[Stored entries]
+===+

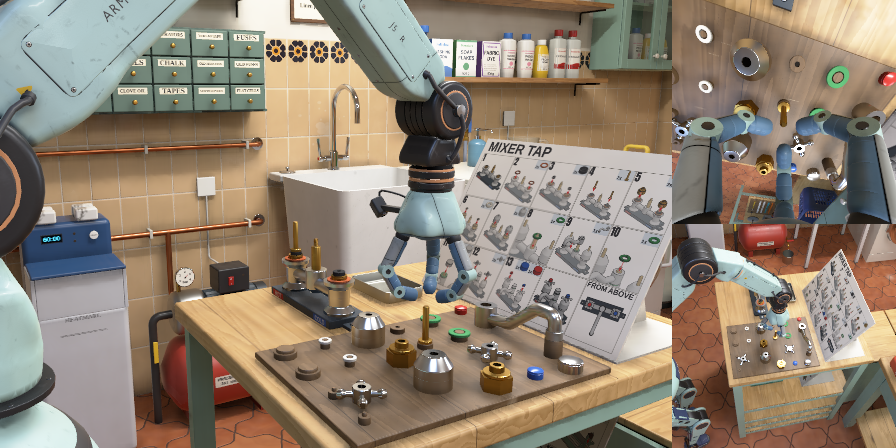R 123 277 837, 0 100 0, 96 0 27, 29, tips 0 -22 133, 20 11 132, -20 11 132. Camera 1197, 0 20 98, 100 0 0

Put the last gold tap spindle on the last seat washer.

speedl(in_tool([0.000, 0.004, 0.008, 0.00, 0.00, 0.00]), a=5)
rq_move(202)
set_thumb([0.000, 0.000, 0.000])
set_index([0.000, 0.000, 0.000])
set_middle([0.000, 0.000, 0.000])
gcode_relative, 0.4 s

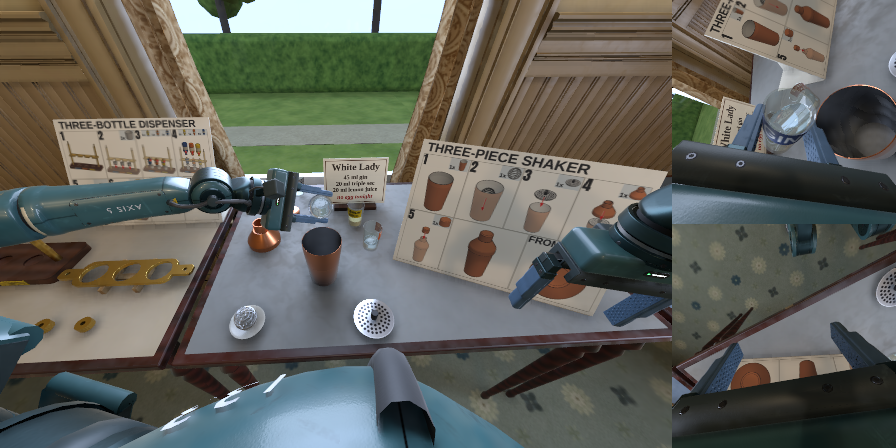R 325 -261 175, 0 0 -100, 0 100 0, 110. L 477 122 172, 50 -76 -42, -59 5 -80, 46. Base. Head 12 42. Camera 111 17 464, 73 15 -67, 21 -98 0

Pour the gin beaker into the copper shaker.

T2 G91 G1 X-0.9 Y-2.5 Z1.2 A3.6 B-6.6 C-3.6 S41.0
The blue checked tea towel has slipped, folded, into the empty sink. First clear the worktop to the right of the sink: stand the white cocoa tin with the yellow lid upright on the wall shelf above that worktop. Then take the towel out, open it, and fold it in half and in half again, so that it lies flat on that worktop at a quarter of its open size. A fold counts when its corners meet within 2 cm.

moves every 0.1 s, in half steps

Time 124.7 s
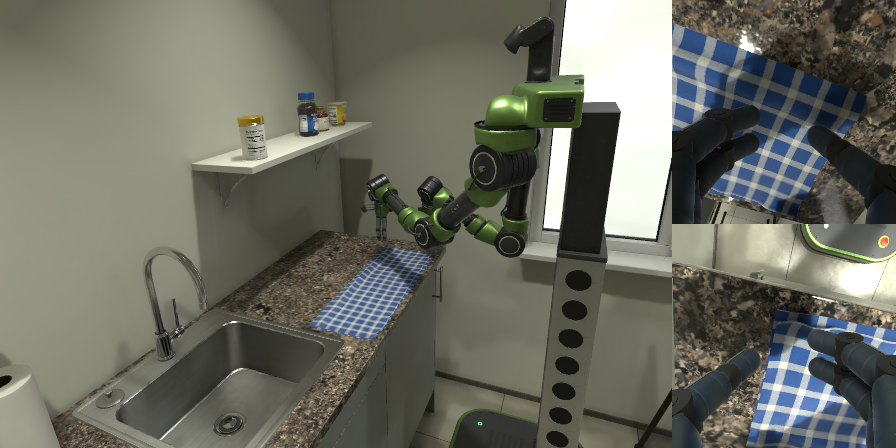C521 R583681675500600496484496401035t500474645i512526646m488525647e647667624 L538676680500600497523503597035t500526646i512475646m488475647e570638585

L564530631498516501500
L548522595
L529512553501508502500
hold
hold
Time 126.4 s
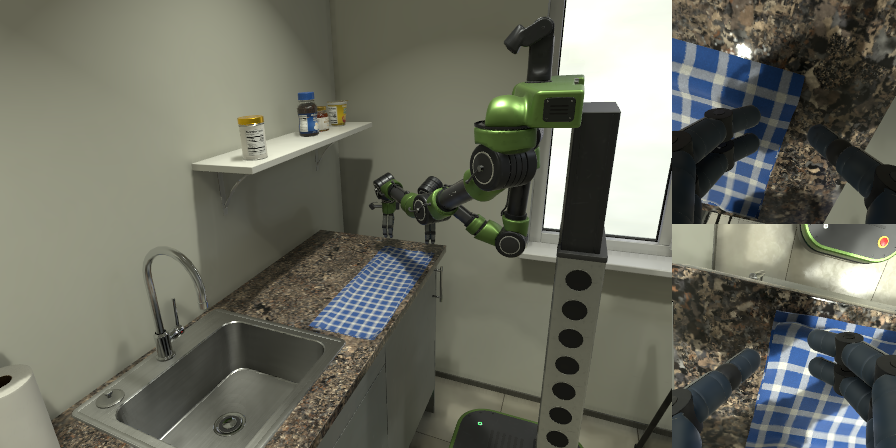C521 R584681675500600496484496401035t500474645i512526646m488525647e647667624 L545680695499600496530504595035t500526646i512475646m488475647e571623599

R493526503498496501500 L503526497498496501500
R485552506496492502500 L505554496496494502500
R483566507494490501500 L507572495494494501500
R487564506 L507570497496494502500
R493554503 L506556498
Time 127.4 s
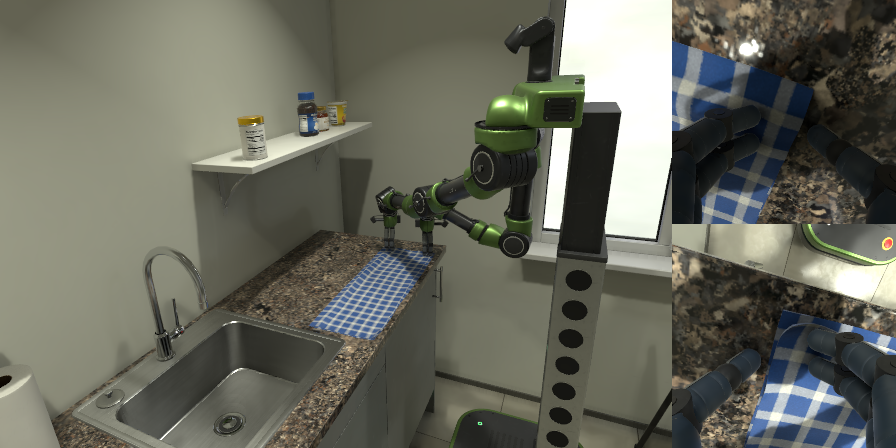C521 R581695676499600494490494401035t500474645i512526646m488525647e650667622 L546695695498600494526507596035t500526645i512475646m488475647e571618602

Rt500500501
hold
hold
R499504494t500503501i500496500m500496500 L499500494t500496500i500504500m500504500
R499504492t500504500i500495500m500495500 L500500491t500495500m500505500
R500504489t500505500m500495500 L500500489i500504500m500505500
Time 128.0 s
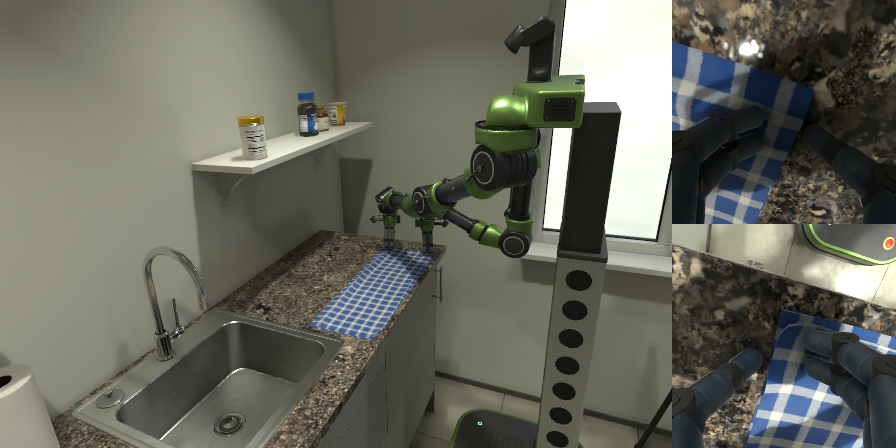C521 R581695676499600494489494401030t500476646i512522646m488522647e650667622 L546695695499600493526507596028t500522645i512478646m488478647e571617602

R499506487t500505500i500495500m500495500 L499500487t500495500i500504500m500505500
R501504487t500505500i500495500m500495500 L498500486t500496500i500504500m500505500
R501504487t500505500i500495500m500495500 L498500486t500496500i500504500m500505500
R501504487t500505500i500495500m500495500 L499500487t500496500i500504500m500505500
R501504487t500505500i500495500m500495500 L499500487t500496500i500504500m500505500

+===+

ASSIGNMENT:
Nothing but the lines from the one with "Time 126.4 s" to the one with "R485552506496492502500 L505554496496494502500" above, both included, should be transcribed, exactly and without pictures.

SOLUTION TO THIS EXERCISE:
Time 126.4 s
C521 R584681675500600496484496401035t500474645i512526646m488525647e647667624 L545680695499600496530504595035t500526646i512475646m488475647e571623599

R493526503498496501500 L503526497498496501500
R485552506496492502500 L505554496496494502500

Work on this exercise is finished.